LE VOYAGE IMAGINAIRE

René Clair

Scen., M.: René Clair. F.: Amédée Morrin, Jimmy Berliet. Scgf.: Robert Gys. Ass. regia: Georges Lacombe, Claude Autant-Lara. Int.: Jean Börlin (Jean), Dolly Davis (Lucie), Albert Préjean (Albert), Jim Gérald (Auguste), Paul Ollivier (il direttore della banca), Maurice Schutz (il chiromante), Marguerite Madys (la fata buona Urgel), Yvonne Legeay (la fata cattiva Sylvaine). Prod.: Edmond Ratisbonne e Rolf de Maré per Les Films Georges Loureau DCP. D.: 75’. Bn

info_outline
T. it.: Titolo italiano. T. int.: Titolo internazionale. T. alt.: Titolo alternativo. Sog.: Soggetto. Scen.: Sceneggiatura. Dial.: Dialoghi. F.: Direttore della fotografia. M.: Montaggio. Scgf.: Scenografia. Mus.: Musiche. Int.: Interpreti e personaggi. Prod.: Produzione. L.: lunghezza copia. D.: durata. f/s: fotogrammi al secondo. Bn.: bianco e nero.
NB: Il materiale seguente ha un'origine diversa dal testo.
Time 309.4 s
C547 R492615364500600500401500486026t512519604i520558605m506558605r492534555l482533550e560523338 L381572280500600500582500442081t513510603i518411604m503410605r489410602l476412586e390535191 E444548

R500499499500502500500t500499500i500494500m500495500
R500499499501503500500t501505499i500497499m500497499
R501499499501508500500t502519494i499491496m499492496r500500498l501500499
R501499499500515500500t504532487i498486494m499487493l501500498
Col.: colore. Da: fonte della copia

Scheda Film

Quando guardo un film la prima cosa che faccio è collocarlo nella sto­ria del cinema. Le Voyage imaginaire si situa a trent’anni dalle origini e a cent’anni dal presente. È questa la pri­ma cosa che mi viene in mente.

Tutti gli attori sono morti. Osservia­mo fantasmi che si muovono nell’in­quadratura, per lo più dimenticati. Sicuramente il mio senso del macabro mi spinge a un’interpretazione perso­nale del film, ma è esattamente questo il punto dell’operazione. Questa sensa­zione accentua inoltre la dimensione del sogno, che è il soggetto della storia.

Gli attori attraversano l’inquadratu­ra lateralmente (come succedeva nella maggior parte dei primi film) ma an­che in profondità, muovendosi verso la macchina da presa (tecnica che sa­rebbe arrivata più tardi).

Ma la cosa più importante, e più toccante, è l’espressione degli attori e in particolare di Jean Börlin (quan­do balla). Dai loro volti e dalle loro espressioni si capisce che stanno pren­dendo parte a una nuova avventura, magica ed emozionante. L’accuratez­za della recitazione passa in secondo piano rispetto al senso di stupore. È la mia interpretazione, ma è ciò che sento quando scopro questo viaggio. Il compito degli attori è raccontare la storia, non fingere di essere i personag­gi che stanno interpretando. Del resto, non stanno recitando, sono semplice­mente lì.

Ho la sensazione di vedere bambi­ni che usano le cineprese dei genitori in loro assenza, e questo mi riempie di gioia. All’improvviso ci ritroviamo all’aperto, in scenari complessi con scale, architetture e luce naturale, e ab­biamo compiuto un balzo di vent’anni nel linguaggio cinematografico.

Siamo immersi nel reale.

Il realismo accentua il passaggio del tempo: è molto vicino a ciò che vivia­mo, e la distanza temporale si avverte con forza ancora maggiore.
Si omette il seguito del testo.